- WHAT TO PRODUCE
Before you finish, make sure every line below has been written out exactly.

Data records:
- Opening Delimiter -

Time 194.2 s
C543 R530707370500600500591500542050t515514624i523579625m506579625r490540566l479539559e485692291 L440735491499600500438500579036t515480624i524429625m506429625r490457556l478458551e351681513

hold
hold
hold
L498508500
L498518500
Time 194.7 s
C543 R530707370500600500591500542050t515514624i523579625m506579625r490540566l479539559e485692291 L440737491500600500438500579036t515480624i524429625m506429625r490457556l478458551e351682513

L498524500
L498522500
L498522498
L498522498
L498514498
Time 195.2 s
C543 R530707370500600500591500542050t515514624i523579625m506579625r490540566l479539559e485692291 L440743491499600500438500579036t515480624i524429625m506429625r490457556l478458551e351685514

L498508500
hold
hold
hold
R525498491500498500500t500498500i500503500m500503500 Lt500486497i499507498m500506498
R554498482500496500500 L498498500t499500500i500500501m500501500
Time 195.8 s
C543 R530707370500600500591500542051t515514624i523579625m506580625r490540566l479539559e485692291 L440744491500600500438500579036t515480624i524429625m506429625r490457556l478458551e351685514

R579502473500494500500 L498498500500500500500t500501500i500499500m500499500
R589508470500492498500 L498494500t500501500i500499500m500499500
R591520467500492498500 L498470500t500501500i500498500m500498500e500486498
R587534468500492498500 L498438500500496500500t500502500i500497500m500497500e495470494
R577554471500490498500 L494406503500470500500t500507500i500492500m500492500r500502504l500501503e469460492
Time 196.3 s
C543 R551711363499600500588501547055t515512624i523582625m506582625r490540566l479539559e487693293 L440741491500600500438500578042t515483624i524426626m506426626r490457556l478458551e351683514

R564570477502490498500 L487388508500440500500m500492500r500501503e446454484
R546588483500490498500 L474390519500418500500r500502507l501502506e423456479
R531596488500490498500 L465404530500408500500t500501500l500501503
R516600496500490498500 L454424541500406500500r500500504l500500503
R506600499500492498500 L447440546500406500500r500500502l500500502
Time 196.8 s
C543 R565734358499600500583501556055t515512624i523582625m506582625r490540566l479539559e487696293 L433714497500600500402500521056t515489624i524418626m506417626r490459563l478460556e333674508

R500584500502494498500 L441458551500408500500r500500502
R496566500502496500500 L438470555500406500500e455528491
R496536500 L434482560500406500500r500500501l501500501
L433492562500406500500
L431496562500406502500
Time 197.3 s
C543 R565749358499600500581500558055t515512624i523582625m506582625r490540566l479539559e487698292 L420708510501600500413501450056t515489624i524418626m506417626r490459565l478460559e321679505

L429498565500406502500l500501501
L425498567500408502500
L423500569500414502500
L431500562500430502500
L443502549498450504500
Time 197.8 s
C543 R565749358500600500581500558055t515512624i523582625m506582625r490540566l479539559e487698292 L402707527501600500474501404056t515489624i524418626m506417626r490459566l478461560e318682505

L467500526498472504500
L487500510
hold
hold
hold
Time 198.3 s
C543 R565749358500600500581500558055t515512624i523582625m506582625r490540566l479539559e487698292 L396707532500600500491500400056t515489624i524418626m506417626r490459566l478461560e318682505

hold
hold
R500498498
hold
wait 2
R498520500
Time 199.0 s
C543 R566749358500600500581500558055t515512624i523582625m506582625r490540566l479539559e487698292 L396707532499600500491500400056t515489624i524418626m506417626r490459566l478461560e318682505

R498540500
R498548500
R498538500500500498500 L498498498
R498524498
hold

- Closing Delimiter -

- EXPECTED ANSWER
Time 194.2 s
C543 R530707370500600500591500542050t515514624i523579625m506579625r490540566l479539559e485692291 L440735491499600500438500579036t515480624i524429625m506429625r490457556l478458551e351681513

hold
hold
hold
L498508500
L498518500
Time 194.7 s
C543 R530707370500600500591500542050t515514624i523579625m506579625r490540566l479539559e485692291 L440737491500600500438500579036t515480624i524429625m506429625r490457556l478458551e351682513

L498524500
L498522500
L498522498
L498522498
L498514498
Time 195.2 s
C543 R530707370500600500591500542050t515514624i523579625m506579625r490540566l479539559e485692291 L440743491499600500438500579036t515480624i524429625m506429625r490457556l478458551e351685514

L498508500
hold
hold
hold
R525498491500498500500t500498500i500503500m500503500 Lt500486497i499507498m500506498
R554498482500496500500 L498498500t499500500i500500501m500501500
Time 195.8 s
C543 R530707370500600500591500542051t515514624i523579625m506580625r490540566l479539559e485692291 L440744491500600500438500579036t515480624i524429625m506429625r490457556l478458551e351685514

R579502473500494500500 L498498500500500500500t500501500i500499500m500499500
R589508470500492498500 L498494500t500501500i500499500m500499500
R591520467500492498500 L498470500t500501500i500498500m500498500e500486498
R587534468500492498500 L498438500500496500500t500502500i500497500m500497500e495470494
R577554471500490498500 L494406503500470500500t500507500i500492500m500492500r500502504l500501503e469460492
Time 196.3 s
C543 R551711363499600500588501547055t515512624i523582625m506582625r490540566l479539559e487693293 L440741491500600500438500578042t515483624i524426626m506426626r490457556l478458551e351683514

R564570477502490498500 L487388508500440500500m500492500r500501503e446454484
R546588483500490498500 L474390519500418500500r500502507l501502506e423456479
R531596488500490498500 L465404530500408500500t500501500l500501503
R516600496500490498500 L454424541500406500500r500500504l500500503
R506600499500492498500 L447440546500406500500r500500502l500500502
Time 196.8 s
C543 R565734358499600500583501556055t515512624i523582625m506582625r490540566l479539559e487696293 L433714497500600500402500521056t515489624i524418626m506417626r490459563l478460556e333674508

R500584500502494498500 L441458551500408500500r500500502
R496566500502496500500 L438470555500406500500e455528491
R496536500 L434482560500406500500r500500501l501500501
L433492562500406500500
L431496562500406502500
Time 197.3 s
C543 R565749358499600500581500558055t515512624i523582625m506582625r490540566l479539559e487698292 L420708510501600500413501450056t515489624i524418626m506417626r490459565l478460559e321679505

L429498565500406502500l500501501
L425498567500408502500
L423500569500414502500
L431500562500430502500
L443502549498450504500
Time 197.8 s
C543 R565749358500600500581500558055t515512624i523582625m506582625r490540566l479539559e487698292 L402707527501600500474501404056t515489624i524418626m506417626r490459566l478461560e318682505

L467500526498472504500
L487500510
hold
hold
hold
Time 198.3 s
C543 R565749358500600500581500558055t515512624i523582625m506582625r490540566l479539559e487698292 L396707532500600500491500400056t515489624i524418626m506417626r490459566l478461560e318682505

hold
hold
R500498498
hold
wait 2
R498520500
Time 199.0 s
C543 R566749358500600500581500558055t515512624i523582625m506582625r490540566l479539559e487698292 L396707532499600500491500400056t515489624i524418626m506417626r490459566l478461560e318682505

R498540500
R498548500
R498538500500500498500 L498498498
R498524498
hold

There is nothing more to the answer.